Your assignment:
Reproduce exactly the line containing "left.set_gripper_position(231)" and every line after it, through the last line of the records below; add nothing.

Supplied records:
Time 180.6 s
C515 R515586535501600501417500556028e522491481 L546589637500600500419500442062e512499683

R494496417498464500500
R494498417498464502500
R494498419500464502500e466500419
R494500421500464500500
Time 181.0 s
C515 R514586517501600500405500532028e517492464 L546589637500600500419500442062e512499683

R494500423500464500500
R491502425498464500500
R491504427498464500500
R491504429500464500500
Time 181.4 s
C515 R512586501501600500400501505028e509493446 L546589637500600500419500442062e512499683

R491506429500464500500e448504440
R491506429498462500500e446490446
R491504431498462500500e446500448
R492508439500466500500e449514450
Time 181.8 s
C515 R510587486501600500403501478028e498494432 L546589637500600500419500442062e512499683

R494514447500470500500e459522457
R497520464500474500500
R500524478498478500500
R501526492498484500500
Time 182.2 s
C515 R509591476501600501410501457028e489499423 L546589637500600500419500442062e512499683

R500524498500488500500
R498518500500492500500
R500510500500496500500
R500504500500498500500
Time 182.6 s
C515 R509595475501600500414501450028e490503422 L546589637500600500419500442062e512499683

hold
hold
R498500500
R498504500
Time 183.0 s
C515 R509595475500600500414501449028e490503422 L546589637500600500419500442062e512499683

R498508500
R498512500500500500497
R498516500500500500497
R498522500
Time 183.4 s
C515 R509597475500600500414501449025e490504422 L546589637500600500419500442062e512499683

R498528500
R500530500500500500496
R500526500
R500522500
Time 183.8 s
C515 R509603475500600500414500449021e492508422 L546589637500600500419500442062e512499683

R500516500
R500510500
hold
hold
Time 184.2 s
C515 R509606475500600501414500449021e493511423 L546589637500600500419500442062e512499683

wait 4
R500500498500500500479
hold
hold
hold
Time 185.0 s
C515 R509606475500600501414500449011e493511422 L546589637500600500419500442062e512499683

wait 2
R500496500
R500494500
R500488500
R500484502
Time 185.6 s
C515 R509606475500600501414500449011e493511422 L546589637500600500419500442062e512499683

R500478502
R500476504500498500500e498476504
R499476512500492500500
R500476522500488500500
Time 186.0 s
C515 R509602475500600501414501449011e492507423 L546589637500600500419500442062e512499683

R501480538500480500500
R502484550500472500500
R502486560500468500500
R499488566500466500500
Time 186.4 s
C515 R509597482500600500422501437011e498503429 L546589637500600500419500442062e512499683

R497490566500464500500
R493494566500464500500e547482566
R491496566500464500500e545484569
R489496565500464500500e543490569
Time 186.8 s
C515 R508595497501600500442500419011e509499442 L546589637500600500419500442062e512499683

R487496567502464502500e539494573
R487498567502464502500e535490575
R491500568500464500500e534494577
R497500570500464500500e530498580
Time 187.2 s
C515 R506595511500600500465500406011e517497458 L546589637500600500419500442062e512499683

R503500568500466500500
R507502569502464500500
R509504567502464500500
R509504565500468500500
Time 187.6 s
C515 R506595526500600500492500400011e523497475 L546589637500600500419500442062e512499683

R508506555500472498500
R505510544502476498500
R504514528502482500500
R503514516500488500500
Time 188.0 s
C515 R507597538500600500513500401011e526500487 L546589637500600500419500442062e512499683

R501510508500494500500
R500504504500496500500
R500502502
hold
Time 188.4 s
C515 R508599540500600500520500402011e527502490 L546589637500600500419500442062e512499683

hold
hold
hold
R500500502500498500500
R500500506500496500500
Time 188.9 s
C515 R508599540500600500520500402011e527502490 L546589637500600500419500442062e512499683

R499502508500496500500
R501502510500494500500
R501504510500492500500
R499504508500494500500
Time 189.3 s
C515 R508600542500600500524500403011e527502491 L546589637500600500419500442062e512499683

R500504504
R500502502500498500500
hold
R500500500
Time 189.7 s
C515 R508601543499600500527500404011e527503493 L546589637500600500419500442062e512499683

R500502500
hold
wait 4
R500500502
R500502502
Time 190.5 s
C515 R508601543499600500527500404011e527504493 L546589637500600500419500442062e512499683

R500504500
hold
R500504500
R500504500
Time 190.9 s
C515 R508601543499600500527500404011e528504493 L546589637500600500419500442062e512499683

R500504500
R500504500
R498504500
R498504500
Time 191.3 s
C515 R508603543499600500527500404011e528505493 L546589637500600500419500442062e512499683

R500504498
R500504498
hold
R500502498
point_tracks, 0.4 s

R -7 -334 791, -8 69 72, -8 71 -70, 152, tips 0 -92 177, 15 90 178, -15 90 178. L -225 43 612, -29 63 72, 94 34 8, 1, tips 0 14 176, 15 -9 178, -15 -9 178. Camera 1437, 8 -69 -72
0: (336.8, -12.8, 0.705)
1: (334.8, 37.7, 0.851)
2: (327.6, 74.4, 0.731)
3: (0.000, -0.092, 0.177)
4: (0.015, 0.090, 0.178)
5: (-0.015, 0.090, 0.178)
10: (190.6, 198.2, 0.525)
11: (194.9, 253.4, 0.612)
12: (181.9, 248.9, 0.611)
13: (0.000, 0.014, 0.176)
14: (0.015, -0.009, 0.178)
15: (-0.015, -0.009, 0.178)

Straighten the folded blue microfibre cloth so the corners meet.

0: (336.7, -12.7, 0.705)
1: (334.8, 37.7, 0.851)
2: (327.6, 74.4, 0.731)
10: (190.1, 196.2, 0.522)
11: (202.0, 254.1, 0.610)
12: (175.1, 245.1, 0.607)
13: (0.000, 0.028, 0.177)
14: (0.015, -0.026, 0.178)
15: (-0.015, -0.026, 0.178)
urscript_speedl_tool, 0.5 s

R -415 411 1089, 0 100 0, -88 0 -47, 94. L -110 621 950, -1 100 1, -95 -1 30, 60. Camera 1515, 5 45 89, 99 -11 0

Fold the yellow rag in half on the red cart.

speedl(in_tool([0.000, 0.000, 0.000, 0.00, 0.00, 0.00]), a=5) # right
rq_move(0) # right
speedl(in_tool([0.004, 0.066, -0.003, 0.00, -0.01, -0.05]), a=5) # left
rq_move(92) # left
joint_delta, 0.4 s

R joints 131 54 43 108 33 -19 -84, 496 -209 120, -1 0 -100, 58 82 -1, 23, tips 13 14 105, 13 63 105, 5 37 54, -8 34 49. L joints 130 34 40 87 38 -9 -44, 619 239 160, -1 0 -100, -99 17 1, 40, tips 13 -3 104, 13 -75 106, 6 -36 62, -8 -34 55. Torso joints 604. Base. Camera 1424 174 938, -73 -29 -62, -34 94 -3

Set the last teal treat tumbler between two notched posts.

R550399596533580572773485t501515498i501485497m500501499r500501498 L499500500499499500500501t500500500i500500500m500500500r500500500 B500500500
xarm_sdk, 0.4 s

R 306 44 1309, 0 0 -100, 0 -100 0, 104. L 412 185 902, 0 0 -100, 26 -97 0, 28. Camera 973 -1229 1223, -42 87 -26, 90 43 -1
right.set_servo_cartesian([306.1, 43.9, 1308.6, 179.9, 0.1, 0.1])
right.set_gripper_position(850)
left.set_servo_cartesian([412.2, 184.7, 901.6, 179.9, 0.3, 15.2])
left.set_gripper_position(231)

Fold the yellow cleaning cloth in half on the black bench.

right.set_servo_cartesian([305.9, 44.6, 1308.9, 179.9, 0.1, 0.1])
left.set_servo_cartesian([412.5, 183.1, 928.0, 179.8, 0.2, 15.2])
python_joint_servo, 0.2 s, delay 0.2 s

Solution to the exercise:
left.set_gripper_position(231)

Fold the yellow cleaning cloth in half on the black bench.

right.set_servo_cartesian([305.9, 44.6, 1308.9, 179.9, 0.1, 0.1])
left.set_servo_cartesian([412.5, 183.1, 928.0, 179.8, 0.2, 15.2])
python_joint_servo, 0.2 s, delay 0.2 s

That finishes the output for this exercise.